Help with a modal Hilbert-style proof of (□(a>b)&◊(a&c))>◊(b&c)

Question

Can't grasp how it can be proved. To proof just propositional calculus formula (without modal operators) at first seems rather natural to me. Tried the law of importation scheme but it didn't work out.

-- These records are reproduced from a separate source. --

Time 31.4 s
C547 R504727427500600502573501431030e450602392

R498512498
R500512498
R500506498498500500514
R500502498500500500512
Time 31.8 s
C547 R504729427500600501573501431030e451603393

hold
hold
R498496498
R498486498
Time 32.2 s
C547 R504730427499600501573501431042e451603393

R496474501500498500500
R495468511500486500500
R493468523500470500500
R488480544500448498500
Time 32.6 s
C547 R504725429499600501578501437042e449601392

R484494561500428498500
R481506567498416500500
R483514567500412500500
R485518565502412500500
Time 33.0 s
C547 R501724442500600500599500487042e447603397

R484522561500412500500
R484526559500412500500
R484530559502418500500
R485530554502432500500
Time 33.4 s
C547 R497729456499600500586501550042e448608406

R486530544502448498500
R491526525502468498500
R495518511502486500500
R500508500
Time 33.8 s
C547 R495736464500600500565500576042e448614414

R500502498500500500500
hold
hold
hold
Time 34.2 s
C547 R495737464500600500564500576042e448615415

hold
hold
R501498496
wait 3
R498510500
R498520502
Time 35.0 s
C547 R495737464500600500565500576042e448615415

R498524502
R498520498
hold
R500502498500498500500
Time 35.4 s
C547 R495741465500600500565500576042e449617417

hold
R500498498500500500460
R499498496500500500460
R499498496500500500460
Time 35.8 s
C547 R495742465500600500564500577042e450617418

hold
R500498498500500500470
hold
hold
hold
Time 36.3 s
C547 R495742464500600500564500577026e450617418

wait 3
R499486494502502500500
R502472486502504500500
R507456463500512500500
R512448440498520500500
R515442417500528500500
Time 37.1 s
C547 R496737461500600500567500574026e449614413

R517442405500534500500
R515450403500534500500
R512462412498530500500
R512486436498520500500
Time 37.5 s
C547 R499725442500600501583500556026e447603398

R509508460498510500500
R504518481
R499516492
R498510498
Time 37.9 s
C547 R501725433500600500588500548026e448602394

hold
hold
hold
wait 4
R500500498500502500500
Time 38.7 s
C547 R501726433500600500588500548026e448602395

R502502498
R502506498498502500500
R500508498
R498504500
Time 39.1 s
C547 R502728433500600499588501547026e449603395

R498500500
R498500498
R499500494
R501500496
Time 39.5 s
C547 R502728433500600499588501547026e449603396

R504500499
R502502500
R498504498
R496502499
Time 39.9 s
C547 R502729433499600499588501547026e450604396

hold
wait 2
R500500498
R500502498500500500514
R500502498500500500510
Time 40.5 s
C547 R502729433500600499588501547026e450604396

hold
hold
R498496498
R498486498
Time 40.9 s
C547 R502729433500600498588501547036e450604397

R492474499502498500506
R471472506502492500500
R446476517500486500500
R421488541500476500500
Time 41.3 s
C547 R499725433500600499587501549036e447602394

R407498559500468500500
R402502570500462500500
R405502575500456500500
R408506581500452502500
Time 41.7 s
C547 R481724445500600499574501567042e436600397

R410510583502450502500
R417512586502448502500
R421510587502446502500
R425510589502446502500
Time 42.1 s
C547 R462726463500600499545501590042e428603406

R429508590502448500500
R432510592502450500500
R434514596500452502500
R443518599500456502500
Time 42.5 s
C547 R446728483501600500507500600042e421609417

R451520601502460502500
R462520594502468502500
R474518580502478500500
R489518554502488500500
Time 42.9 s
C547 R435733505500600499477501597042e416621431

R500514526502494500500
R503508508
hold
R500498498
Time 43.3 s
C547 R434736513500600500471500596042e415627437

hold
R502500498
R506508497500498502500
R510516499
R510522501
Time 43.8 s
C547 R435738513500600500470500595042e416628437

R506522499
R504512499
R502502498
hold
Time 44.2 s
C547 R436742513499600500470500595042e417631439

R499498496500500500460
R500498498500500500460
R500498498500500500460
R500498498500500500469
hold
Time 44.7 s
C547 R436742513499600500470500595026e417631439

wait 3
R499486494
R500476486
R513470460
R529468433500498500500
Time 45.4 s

There are a lot of axiom schemata allowed (link below) + K + Necessitation + MP + Substituition

It does not really matter what Hilbert-style calculus to use. The only two requirements:

a) no assumptions

b) no premises

set of axioms is on a p.13 http://books.google.ru/books?id=XNzzliL2cBgC&pg=PA23&lpg=PA23&dq=a+new+introduction+to+modal+logic+axioms&source=bl&ots=hOuN2jTOra&sig=dMGzFI6ZFf2RJa7GLLDNio9aM2E&hl=ru&sa=X&ei=-2y2U7n_KNOO4gSlmoGACA&ved=0CE0Q6AEwBQ#v=onepage&q=a%20new%20introduction%20to%20modal%20logic%20axioms&f=true

Answer 1

This answer address the "unsolved" problem regarding the proof of the "propositional part" of the question, using an Hilbert-style proof system (with Natural Deduction, the proof is quite easy, and has been already provided).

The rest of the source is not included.